化皮
@bakenokawa813
2026年8月10日

いちねんかん
畠中恵
読み終わった
読み返した
読み返ししゃばけシリーズ21冊目。
長崎屋夫妻が一年の長い湯治の旅に出て、若だんなが店を預かる間の様子を描く。なんだかもう、“両親の不在に店を預かる若だんな”と聞いた時点で「若だんな……立派になられて……!」みたいな仁吉か佐助のごとき心境になってしまう。お赤飯を炊きたい。
何度も言うけど、時空を止めてサザエさん的に一切変わらない状況を描き続けることもできるのに、少しずつ状況を変えていきそれでも続けているのがしゃばけシリーズの好きなところ。
それから今作でようやく金次と屏風のぞきの奉公が始まるけど、しれっと前の『またあおう』ですでに奉公してたので少し混乱が。連載順と文庫収録順の兼ね合いだろうか。

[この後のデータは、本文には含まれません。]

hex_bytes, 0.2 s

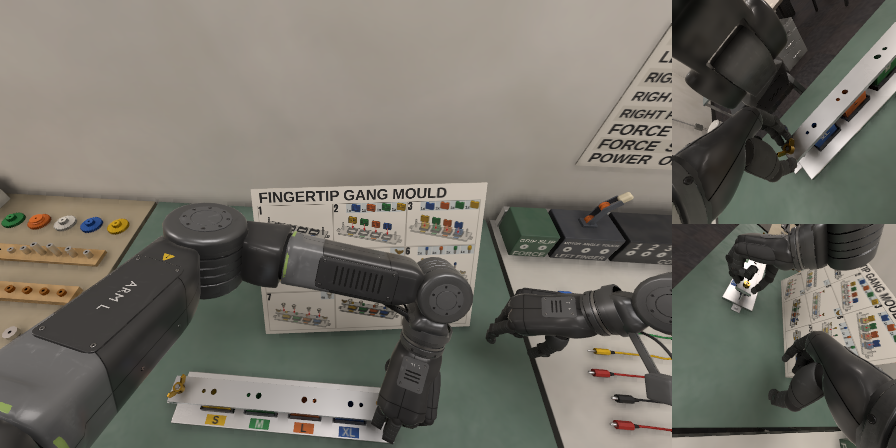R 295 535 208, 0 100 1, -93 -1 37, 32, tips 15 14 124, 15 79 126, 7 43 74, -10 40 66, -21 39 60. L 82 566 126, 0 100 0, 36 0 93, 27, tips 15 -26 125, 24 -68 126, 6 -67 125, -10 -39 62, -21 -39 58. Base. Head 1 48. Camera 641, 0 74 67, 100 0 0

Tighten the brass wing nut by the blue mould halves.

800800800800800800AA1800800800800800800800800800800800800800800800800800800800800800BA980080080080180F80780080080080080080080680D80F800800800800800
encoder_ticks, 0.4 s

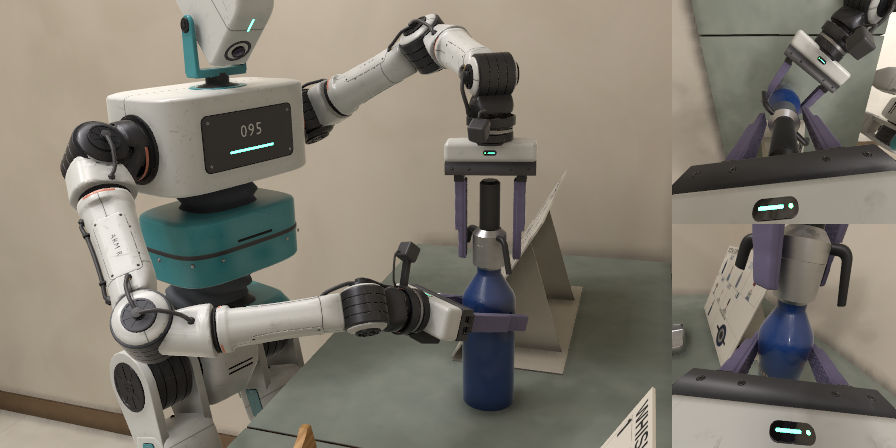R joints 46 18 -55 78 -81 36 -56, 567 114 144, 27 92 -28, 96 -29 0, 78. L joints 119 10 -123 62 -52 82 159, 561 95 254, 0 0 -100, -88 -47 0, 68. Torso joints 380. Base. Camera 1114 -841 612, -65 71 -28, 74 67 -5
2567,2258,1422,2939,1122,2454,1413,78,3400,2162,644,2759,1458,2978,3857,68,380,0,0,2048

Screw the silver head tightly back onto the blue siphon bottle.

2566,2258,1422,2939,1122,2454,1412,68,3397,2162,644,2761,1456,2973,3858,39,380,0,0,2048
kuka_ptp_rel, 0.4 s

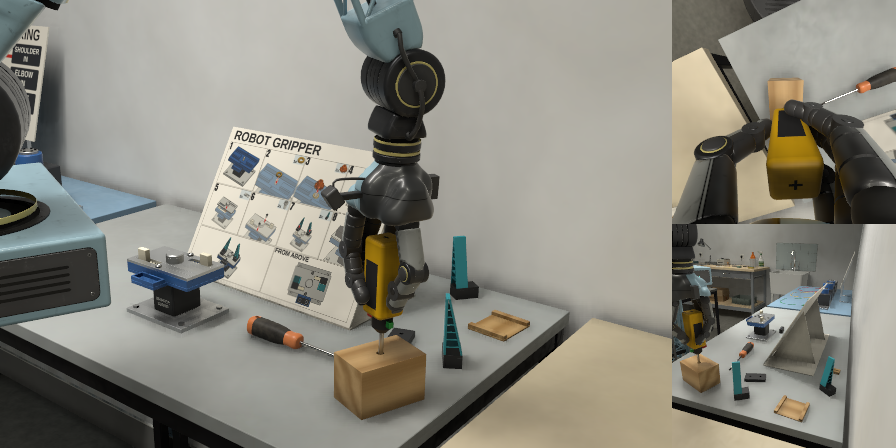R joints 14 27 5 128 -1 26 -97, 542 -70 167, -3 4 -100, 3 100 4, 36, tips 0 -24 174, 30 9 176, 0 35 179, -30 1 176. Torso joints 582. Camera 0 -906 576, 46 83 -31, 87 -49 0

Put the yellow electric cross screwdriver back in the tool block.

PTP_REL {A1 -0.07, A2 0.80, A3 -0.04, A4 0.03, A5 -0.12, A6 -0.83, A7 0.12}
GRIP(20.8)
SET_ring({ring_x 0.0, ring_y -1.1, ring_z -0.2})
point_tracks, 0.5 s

この2人の奉公も状況の変化として美味しく効いている気がする。若だんなが少しずつ病気してばかりでなく店に進出していくにあたって店の方にもっと妖が必要になってこうなった感が。
本当にいつまでも連載していてほしい。死ぬまで読みたいので畠中恵先生には健康に長く執筆を続けていただかなくては。